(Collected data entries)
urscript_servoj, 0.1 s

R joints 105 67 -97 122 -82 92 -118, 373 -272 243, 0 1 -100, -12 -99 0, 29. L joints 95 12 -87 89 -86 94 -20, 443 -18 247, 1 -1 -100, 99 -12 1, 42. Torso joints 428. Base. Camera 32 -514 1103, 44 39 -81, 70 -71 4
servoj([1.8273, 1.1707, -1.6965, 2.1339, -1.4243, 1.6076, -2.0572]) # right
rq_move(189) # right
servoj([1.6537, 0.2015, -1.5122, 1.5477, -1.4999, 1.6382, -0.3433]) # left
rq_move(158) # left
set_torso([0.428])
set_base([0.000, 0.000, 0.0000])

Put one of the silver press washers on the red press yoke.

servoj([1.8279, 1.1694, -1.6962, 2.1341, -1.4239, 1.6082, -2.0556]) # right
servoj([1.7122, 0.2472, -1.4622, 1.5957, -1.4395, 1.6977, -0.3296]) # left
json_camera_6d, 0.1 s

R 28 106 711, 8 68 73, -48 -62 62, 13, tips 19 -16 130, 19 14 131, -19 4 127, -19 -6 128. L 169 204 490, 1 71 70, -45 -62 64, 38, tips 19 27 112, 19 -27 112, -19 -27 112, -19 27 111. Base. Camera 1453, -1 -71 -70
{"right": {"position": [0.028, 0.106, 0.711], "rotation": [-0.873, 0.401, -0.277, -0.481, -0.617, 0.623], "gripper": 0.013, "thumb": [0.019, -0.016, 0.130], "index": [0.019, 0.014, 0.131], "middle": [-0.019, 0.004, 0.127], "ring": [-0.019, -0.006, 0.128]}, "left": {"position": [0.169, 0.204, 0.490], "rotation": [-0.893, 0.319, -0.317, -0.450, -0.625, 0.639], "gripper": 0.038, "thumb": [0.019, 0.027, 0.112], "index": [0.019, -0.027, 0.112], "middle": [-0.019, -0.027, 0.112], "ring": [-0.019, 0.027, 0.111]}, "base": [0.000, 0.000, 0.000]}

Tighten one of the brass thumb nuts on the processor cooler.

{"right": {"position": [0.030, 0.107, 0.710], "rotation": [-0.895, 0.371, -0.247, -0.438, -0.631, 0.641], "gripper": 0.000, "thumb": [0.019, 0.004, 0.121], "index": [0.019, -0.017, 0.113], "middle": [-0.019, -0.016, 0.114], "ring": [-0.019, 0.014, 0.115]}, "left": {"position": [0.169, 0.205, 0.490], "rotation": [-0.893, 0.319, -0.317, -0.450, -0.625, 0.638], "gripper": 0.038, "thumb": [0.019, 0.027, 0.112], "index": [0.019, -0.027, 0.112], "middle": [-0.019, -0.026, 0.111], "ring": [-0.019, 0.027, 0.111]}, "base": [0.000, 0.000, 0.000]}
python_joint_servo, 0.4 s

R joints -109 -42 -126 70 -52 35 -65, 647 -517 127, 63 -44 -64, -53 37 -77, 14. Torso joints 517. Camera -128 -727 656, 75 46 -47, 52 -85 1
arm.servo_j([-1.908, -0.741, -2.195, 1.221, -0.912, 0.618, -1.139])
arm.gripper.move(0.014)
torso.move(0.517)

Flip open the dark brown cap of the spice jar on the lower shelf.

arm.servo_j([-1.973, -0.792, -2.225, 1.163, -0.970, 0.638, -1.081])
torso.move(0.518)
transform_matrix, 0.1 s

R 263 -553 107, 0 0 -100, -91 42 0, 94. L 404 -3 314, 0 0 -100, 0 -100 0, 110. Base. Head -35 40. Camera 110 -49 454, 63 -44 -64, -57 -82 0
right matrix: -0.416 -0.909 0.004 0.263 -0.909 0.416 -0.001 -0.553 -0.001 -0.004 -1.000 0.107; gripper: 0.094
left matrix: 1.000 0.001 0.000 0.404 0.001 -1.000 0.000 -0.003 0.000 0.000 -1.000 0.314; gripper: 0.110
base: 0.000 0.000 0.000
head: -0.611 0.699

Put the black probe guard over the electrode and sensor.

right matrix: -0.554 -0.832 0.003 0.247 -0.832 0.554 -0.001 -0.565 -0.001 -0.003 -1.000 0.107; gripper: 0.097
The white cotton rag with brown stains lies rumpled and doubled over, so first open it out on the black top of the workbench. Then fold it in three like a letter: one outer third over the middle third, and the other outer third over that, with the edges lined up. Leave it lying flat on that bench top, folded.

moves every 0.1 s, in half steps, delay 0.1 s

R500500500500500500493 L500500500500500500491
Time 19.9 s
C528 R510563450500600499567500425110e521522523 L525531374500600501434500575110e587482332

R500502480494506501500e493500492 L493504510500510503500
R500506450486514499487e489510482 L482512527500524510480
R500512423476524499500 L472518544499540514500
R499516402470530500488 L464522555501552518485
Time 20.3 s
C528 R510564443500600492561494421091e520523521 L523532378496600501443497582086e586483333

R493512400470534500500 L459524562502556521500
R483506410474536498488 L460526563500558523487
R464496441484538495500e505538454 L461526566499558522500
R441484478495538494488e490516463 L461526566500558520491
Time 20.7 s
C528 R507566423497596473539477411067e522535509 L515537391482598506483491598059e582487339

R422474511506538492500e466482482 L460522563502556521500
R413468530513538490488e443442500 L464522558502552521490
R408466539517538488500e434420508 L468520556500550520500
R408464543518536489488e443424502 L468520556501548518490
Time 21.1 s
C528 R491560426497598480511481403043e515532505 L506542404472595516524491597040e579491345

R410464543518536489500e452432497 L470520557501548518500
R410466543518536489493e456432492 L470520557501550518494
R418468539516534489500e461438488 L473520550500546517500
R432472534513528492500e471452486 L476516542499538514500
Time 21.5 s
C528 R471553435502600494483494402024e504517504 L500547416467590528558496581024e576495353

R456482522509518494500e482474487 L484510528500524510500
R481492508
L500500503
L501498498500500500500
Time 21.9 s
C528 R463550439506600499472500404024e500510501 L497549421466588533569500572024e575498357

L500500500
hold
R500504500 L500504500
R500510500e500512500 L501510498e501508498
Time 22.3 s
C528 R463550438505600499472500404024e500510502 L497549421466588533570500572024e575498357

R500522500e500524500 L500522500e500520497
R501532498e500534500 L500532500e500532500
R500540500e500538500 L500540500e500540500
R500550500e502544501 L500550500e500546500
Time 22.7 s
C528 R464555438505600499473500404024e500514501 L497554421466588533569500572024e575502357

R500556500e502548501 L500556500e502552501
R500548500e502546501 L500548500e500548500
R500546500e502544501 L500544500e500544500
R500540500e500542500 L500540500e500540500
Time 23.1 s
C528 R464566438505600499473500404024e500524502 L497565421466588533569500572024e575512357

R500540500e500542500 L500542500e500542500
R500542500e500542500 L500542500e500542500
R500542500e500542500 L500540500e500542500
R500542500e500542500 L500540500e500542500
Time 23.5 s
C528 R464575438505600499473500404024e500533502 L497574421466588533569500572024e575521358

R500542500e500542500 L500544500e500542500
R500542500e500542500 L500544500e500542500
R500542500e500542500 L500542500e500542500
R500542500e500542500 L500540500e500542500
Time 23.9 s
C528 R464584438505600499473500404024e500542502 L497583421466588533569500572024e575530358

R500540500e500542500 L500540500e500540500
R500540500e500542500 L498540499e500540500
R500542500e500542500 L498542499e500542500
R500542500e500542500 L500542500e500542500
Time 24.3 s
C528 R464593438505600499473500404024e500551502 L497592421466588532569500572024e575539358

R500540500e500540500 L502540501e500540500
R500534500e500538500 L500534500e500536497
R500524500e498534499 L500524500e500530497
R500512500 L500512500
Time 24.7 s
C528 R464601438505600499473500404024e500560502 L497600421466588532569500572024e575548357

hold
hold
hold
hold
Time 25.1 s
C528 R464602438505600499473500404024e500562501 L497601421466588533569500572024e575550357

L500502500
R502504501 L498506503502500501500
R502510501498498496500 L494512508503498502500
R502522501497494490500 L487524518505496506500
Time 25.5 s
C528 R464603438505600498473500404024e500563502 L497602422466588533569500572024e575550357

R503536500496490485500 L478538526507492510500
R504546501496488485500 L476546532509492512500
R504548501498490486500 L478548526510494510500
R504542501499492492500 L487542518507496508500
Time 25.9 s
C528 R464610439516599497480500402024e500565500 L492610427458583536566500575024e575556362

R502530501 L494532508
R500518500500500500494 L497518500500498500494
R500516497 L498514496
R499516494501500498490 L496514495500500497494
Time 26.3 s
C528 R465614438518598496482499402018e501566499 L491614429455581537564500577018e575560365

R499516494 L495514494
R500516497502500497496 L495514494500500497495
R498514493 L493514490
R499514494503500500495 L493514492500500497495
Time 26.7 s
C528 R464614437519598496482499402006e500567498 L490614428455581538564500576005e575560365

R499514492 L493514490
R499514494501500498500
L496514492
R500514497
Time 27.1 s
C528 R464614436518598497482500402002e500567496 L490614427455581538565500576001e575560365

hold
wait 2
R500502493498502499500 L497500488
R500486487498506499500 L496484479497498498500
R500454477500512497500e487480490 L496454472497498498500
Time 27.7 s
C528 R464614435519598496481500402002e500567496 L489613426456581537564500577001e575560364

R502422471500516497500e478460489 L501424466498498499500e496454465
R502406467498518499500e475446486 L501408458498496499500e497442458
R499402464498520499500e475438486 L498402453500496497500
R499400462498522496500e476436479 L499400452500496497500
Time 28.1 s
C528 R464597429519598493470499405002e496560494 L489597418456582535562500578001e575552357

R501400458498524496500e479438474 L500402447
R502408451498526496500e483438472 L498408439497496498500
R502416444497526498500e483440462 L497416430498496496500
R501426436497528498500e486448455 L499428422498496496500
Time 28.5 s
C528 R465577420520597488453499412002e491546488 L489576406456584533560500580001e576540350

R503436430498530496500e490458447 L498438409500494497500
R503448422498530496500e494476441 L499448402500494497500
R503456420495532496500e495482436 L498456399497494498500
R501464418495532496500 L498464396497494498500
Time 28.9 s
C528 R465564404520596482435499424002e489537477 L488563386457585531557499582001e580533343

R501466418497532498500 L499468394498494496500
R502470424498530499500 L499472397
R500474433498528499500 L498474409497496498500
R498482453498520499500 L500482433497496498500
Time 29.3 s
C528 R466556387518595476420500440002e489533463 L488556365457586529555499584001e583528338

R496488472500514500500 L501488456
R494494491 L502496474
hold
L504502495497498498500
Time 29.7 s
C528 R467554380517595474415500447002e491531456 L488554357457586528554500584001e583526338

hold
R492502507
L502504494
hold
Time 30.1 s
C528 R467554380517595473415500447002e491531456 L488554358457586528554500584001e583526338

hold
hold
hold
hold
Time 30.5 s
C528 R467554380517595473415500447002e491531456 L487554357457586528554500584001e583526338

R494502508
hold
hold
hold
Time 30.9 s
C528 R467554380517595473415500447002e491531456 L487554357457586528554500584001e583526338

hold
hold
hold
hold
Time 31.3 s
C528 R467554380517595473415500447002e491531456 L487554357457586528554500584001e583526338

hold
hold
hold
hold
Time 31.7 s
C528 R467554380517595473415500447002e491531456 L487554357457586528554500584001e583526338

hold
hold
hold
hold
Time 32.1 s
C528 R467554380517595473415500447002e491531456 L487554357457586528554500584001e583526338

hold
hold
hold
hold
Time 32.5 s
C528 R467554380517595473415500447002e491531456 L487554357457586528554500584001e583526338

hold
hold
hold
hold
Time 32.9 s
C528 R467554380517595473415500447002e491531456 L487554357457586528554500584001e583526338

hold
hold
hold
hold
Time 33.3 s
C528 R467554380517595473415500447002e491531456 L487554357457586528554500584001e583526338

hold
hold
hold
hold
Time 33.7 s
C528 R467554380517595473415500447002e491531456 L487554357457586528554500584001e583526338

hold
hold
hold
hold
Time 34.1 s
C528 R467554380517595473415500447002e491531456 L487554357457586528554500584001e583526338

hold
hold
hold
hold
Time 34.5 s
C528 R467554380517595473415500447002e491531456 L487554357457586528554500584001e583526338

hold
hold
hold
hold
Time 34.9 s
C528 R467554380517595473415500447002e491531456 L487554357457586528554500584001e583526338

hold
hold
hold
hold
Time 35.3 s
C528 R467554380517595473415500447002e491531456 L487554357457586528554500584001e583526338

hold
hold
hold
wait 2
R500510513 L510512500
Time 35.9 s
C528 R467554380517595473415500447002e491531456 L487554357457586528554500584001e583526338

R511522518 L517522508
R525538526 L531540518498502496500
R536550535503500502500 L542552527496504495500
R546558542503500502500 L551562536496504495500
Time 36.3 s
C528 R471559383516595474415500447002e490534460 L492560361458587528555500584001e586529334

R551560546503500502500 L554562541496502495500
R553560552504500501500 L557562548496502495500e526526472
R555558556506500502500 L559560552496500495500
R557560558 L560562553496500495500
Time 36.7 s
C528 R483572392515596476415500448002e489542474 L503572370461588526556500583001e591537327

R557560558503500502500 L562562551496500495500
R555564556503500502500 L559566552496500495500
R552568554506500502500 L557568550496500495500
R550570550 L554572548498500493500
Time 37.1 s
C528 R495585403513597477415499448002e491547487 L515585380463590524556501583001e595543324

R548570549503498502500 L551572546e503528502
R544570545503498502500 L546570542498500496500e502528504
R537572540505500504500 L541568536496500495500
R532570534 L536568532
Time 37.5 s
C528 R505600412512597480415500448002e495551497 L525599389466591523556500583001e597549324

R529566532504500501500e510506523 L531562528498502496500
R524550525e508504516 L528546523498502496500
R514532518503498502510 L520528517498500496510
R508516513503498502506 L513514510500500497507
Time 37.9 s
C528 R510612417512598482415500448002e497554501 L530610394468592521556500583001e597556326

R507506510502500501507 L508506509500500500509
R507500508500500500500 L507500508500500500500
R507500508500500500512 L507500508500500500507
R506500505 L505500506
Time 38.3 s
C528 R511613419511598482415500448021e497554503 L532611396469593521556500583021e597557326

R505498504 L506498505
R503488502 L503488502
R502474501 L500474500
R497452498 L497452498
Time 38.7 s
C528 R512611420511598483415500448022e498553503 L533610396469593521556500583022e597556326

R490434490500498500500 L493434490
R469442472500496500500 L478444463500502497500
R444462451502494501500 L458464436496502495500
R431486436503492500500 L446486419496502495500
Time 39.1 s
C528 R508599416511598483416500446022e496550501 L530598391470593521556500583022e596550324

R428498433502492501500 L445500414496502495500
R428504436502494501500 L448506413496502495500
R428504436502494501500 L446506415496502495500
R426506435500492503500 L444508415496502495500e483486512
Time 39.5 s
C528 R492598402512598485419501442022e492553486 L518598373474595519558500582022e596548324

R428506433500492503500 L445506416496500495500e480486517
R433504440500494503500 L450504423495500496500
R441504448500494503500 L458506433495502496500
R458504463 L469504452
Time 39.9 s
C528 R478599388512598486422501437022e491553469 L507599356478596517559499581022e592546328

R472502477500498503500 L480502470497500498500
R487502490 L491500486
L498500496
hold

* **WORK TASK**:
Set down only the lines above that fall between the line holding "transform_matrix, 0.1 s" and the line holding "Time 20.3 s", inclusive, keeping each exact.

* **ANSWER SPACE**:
transform_matrix, 0.1 s

R 263 -553 107, 0 0 -100, -91 42 0, 94. L 404 -3 314, 0 0 -100, 0 -100 0, 110. Base. Head -35 40. Camera 110 -49 454, 63 -44 -64, -57 -82 0
right matrix: -0.416 -0.909 0.004 0.263 -0.909 0.416 -0.001 -0.553 -0.001 -0.004 -1.000 0.107; gripper: 0.094
left matrix: 1.000 0.001 0.000 0.404 0.001 -1.000 0.000 -0.003 0.000 0.000 -1.000 0.314; gripper: 0.110
base: 0.000 0.000 0.000
head: -0.611 0.699

Put the black probe guard over the electrode and sensor.

right matrix: -0.554 -0.832 0.003 0.247 -0.832 0.554 -0.001 -0.565 -0.001 -0.003 -1.000 0.107; gripper: 0.097
The white cotton rag with brown stains lies rumpled and doubled over, so first open it out on the black top of the workbench. Then fold it in three like a letter: one outer third over the middle third, and the other outer third over that, with the edges lined up. Leave it lying flat on that bench top, folded.

moves every 0.1 s, in half steps, delay 0.1 s

R500500500500500500493 L500500500500500500491
Time 19.9 s
C528 R510563450500600499567500425110e521522523 L525531374500600501434500575110e587482332

R500502480494506501500e493500492 L493504510500510503500
R500506450486514499487e489510482 L482512527500524510480
R500512423476524499500 L472518544499540514500
R499516402470530500488 L464522555501552518485
Time 20.3 s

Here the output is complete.